RebelLabs wants to get inside the mind of a programmer with its 2017 Developer Productivity Report. The report focuses on why developers use certain tools over others and how satisfied they are in their selection of those tools, architecture, and other aspects of development.
The report is based off of more than 2,000 from Java developers all over the world.
The report looked at the tools, technologies and libraries developers were most excited or proud of using. Developers cites Kotlin as the number one exciting technology for 2017 followed by Docker, Java 9, Spring, Angular, Java EE 8, Spring 5, Java 8, Kubernetes, and React.
The survey also asked what programming language were being used for the respondents’ main project, and the answer was overwhelmingly Java 8 or newer at 72 percent, followed by Java 7 at 21 percent and Groovy, Scala, JavaScript, and Kotlin all at less than five percent. For those lesser used languages, respondents selected them entirely based in functionality. Java 7 and 8 were chosen due to functionality as well as its ecosystem, team skills, company policy, and ability to experiment. Among the lesser-used languages, developers rated Kotlin with the highest satisfaction a rating of 9.1 out of 10, followed by Scala in second with a rating of 8.5.
It also asked what stack was used for developers main project, and Spring was the most used at 46 percent, followed by Java EE at 33 percent. Spring was also the highest rated stack with a rating of 8.2.
When asked about the architecture type being used in their main project, 34 percent said they were using a split architecture. Twenty-five percent use a monolithic architecture and 23 percent use microservices. The highest rated architecture was a library or framework at 8.3. Microservices were rated at 7.9, split architectures were rated at 7.5, and monolithic was rated at 6.3.

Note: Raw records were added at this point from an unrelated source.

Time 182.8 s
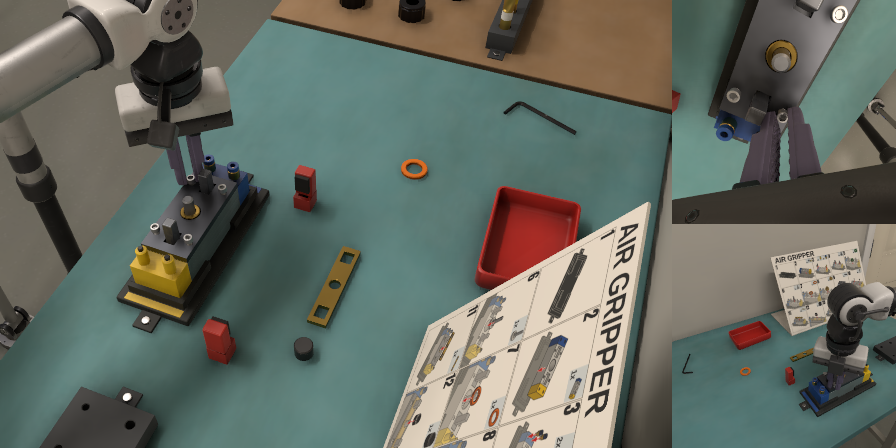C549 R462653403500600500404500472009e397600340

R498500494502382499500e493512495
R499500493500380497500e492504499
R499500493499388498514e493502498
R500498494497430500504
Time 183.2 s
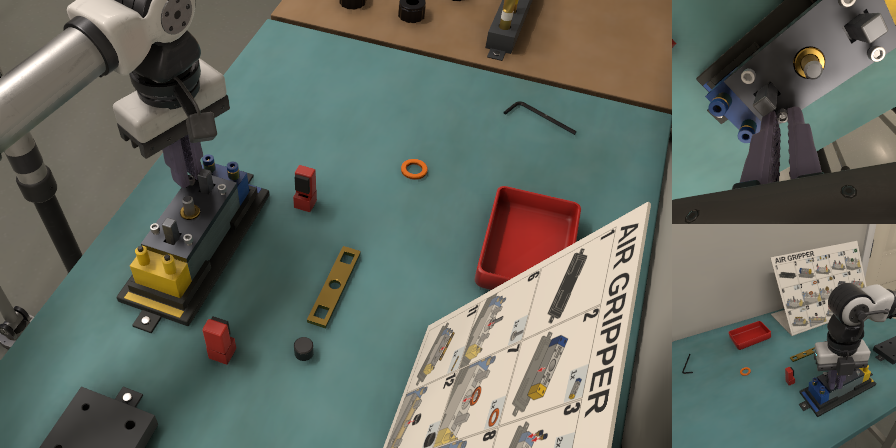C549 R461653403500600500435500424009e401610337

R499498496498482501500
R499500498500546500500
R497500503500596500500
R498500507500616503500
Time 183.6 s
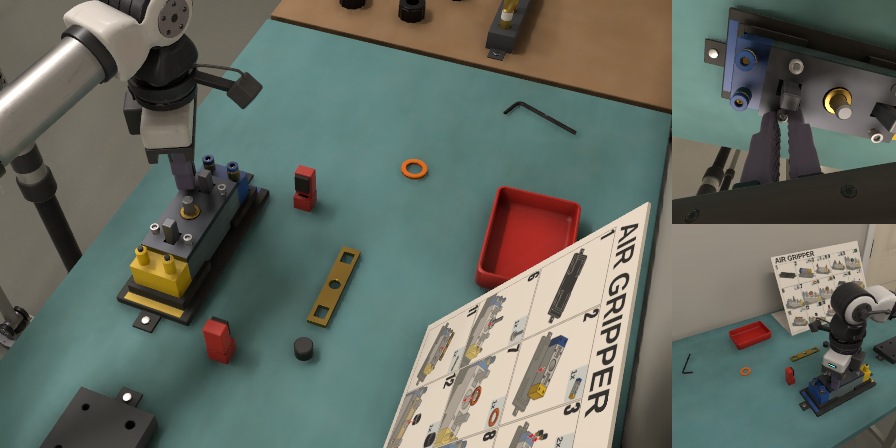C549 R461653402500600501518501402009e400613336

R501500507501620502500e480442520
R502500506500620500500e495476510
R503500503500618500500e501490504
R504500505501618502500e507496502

The three leading Java IDEs were Intellij IDEA (54 percent), Eclipse (33 percent), and Net Beans (13 percent). Functionality seems to be the leading reason that people select Intellij IDEA and NetBeans, while familiarity is the main reason people use Eclipse. RebelLabs found that 51 percent of respondents do not change IDEs or application stack due to it being a company requirement or used in a fixed project.
The survey also found that 63 percent of respondents are happy with the technological choices they’ve made.

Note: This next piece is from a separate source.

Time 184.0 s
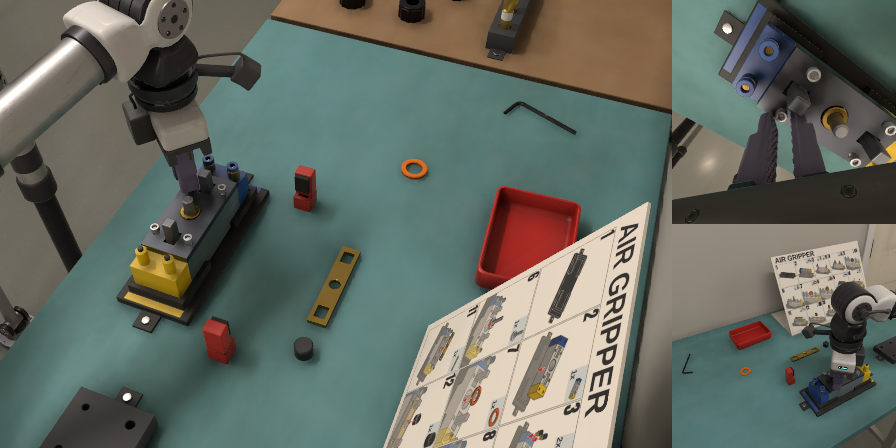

“Half of the top ten tools and technologies mentioned in 2000+ responses are languages or language related. Developers love becoming better and more familiar with their underlying development language and with today’s fast-paced release schedules of popular languages it’s more important than ever,” said Simon Maple, director of developer relations for ZeroTurnaround. “Two in the top ten are front-end technologies, which reveals how Java developers are becoming more and more comfortable with adopting JavaScript (there, I said it!), and writing front-end code with Angular and React. As expected, Spring continues to dominate the enterprise market, encouraged with its latest releases of Spring Boot 2 and Spring 5, which includes new reactive support.”